Ich habe heute Ernst Hildebrandt telefoniert, wo meine Post blieb, er hatte sie gerade einem Kurier mitgegeben. Ich werde sie also bald bekommen. Durch meine Versetzung habe ich im Augenblick gar keine richtigen Bezugquellen mehr

und auch wenig Zeit, mir (!) darum zu kümmern. Geßlers müssen sich also etwas gedulden. Ich habe jetzt auch Sonntags Dienst. Gestern J. M.(?) den ganzen Tag, dazu kommt die lange Lauferei bis in unser Quartier. Jetzt haben wir zwar ein Fahrrad bekommen, aber es ist für den Feldwebel, den Unteroffizier und mich zusammen, da kommt für mich dann doch immer Laufen raus.

Besonders der Unteroffizier ist ein sehr netter Junge, der sich famos zu mir stellt.

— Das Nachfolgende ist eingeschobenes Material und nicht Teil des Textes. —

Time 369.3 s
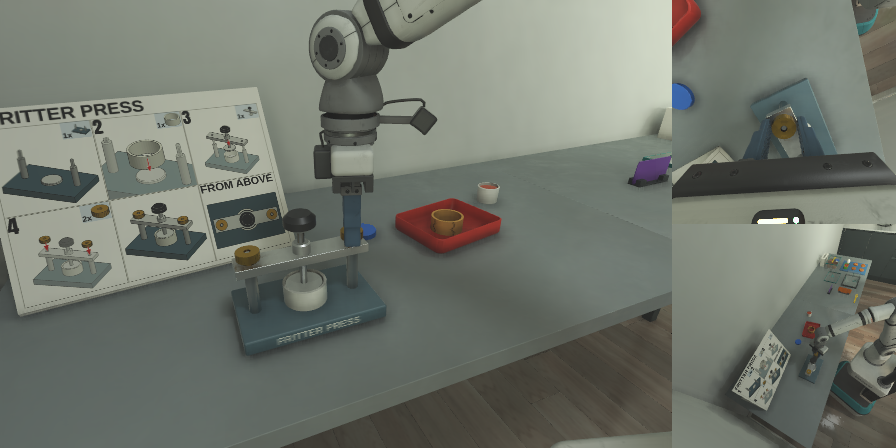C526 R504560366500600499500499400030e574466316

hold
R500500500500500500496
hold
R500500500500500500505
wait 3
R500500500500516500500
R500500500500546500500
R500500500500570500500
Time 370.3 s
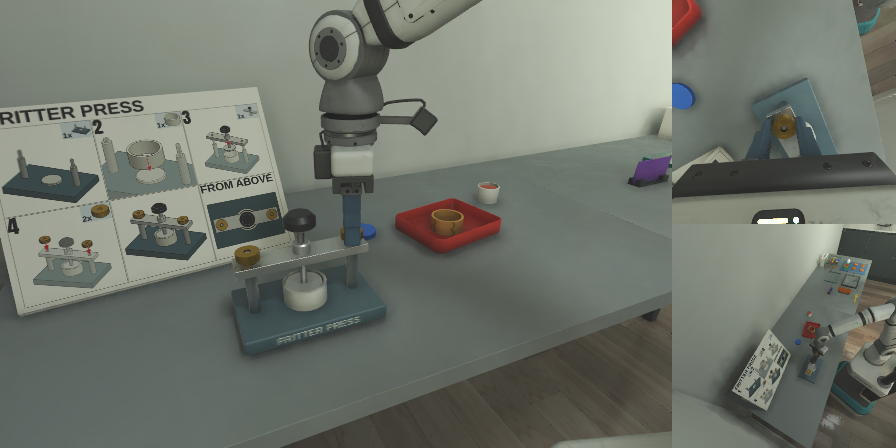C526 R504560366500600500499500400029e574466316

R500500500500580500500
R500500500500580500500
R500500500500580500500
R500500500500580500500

Ich könnte von allen meinen Stubengenossen der Vater sein. Auch einer unserer Offiziere stellte schmunzelnd fest, dass ich 17 Jahre älter sei als ihr. Nur der Major und der Oberleutnant sind älter. Ich bin auch der einzige Flieger hier beim Stab, das andere sind alles Chargen.

Sind nun die beiden rückständigen Paketchen endlich bei Euch angekommen. Es wäre doch jammerschade, wenn sie verloren gegangen wären.

In diesem Monat wird wohl mit Urlaub nichts mehr werden ich muss erst restlos eingearbeitet sein, das sehe ich ein, aber im Februar wird es klappen. Du Lotting, ich habe mir was überlegt. Wir haben noch nie eine Reise zusammen gemacht und wenn ich erst wieder im Betrieb zu Hause drin bin, wird es wieder nichts. Also müssen wir eine Reise von 14 Tagen machen, bevor ich wieder im Betrieb bin, also zwischen Abrüstung und wieder Anfang der Arbeit. Und dafür müssen wir beide schon jetzt sparen. Was hältst du davon?

 

Meine Post schicke bitte wieder an meine alte Feldpostnummer L 14401 Lg.P.A. Amsterdam über Bentheim aber an Soldat E. Hildebrand adressiert. Der Weg über Hildebrandt und Kurier ist mir doch sicherer.

So nun grüße und küsse ich Dich herzlich, mein süßes Frauchen.

Dein Mann.

Herzliche Grüße auch an die Kinderchen, Mutter, Romy und Anneliese, über deren Brief ich mich sehr gefreut habe.

Harald hat anscheinend Stempel ausprobiert: Geheim! Durch Kurier! Geheime Kommandosache.